Thursday, December 6, 2007

Yeah, we've got trouble, right here in River City


In high school one year I was in the pit orchestra for the musical, The Music Man. I love that musical so much. I love most musicals. Anyway, there is a part from the musical I finally understand. Harold Hill is trying to get the DL about Marian the Librarian and the other ladies in the town are gossiping about her:

Maud:
Professor, her kind of woman doesn't belong on any committee. Of course, I shouldn't tell you this but she advocates dirty books.
Harold:
Dirty books?!
Alma:
Chaucer
Ethel:
Rabelais
Eulalie: Balzac!

Also:
Mrs. Paroo: If you don't mind my sayin' so, It wouldn't have hurt you To find out what the gentleman wanted.
Marian:
I know what the gentleman wanted.
Mrs. Paroo:
What, dear?
Marian:
You'll find it in Balzac.
Mrs. Paroo:
Excuse me fer livin' but I never read it.

Also:
Mrs. Paroo:
But, darlin'--when a woman has a husband
And you've got none,
Why should she take advice from you?
Even if you can quote Balzac and Shakespeare
And all them other highfalutin' Greeks.

I never knew who or what Balzac was. This is Honoré de Balzac. He was a nineteenth-century French novelist and playwright. His magnum opus was a sequence of almost 100 novels and plays collectively entitled La Comédie humaine, which presents a panorama of French life in the years after the fall of Napoléon Bonaparte in 1815. (from Wikipedia). He also shares a birthday with me.

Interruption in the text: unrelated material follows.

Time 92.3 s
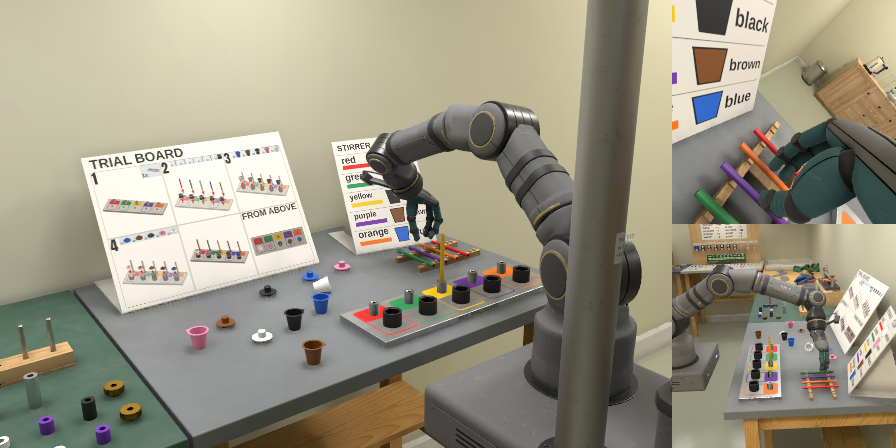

I just listened to one of his books, Letters of Two Brides. It was a romance. A little bizarre, but pretty good. All these years I thought be must be a greek philosopher. I am happy to finally have some closure and understanding about Balzac, after hearing his name yelled so disrespectfully over my head many, many times from the stage of my high school.

Now I understand why those gossiping ladies were so easily convinced of the caliber of disaster indicated by the presence of a pool table in their community.

2 comments:

Topher Lee said...

Rodin, one of my favorites from high school, sculpted a Balzac monument.
These pictures don't do it justice. And, just like the dirty 'ol düd Balzac was, this sculpture has some interesting undertones...I'll tell you if you really want to know.

http://www.bluffton.edu/~sullivanm/rodin/balzac.html

Holly said...

Marian's mother referred to him as a "high-faluting Greek" to expose her ignorance to the audience. It can be confusing to those of us who didn't study Balzac in High School, which I believe is most modern Americans.